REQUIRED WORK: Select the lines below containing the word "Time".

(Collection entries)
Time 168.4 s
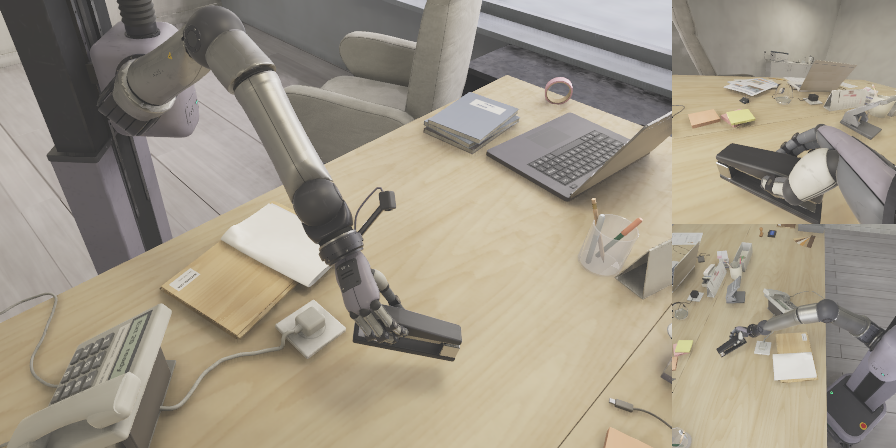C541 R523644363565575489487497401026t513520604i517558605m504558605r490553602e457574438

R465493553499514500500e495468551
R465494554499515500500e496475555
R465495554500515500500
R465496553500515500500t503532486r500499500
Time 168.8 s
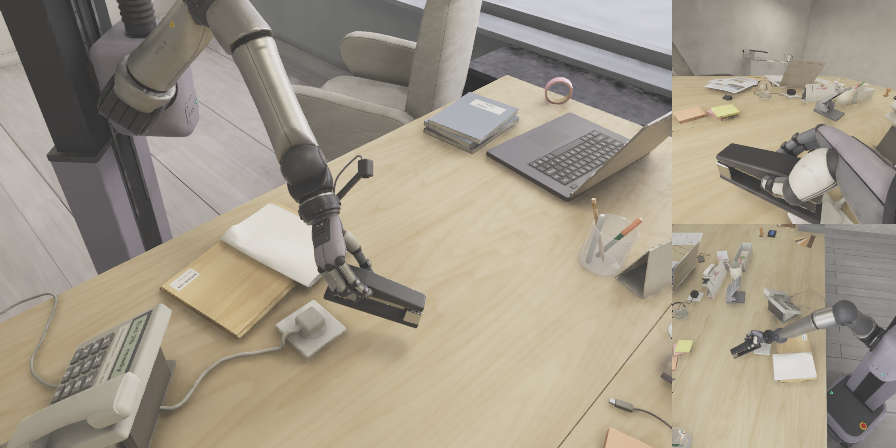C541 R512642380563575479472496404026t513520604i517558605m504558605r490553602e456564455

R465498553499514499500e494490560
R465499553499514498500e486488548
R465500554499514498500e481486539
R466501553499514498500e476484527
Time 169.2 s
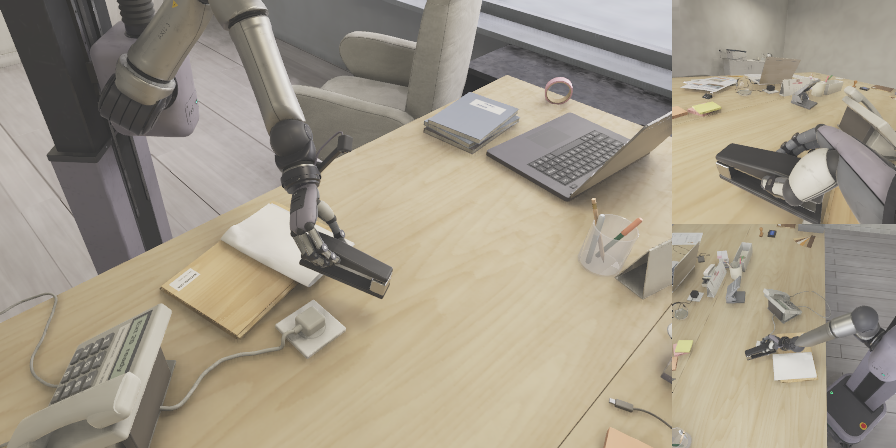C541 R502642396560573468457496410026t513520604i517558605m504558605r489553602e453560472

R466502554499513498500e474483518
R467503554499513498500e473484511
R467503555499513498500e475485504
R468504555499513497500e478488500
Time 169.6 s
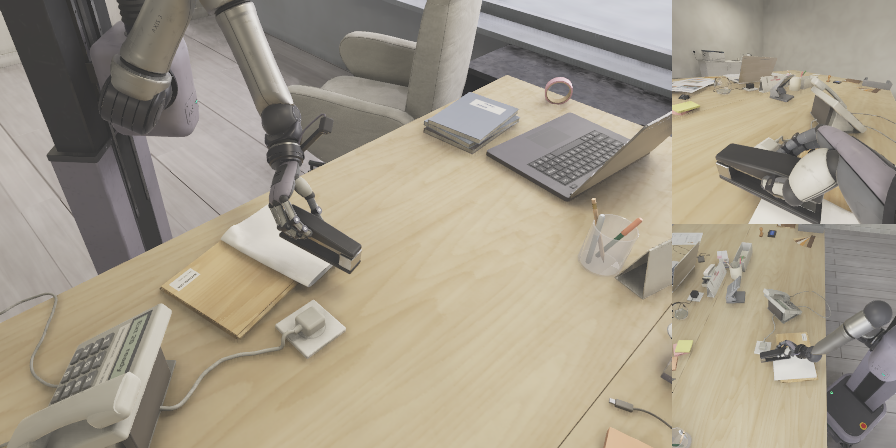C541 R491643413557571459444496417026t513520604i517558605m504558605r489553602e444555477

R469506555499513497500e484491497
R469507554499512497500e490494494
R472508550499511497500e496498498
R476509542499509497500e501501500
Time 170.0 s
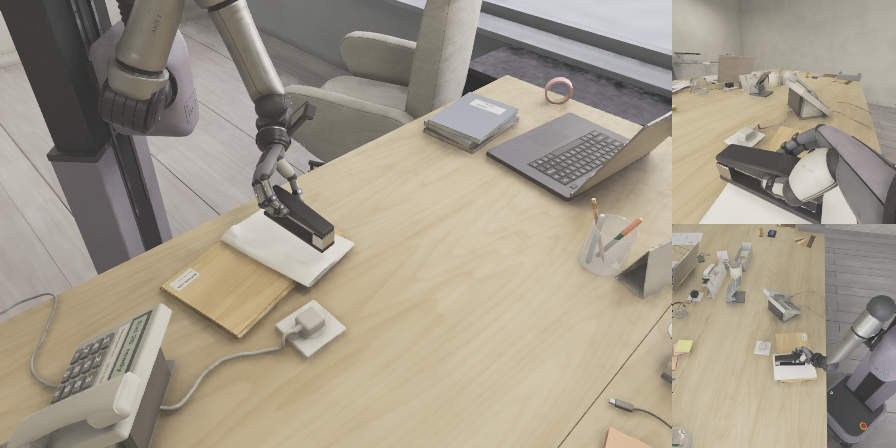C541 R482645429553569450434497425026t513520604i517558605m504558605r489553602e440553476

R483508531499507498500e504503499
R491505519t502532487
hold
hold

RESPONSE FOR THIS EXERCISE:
Time 168.4 s
Time 168.8 s
Time 169.2 s
Time 169.6 s
Time 170.0 s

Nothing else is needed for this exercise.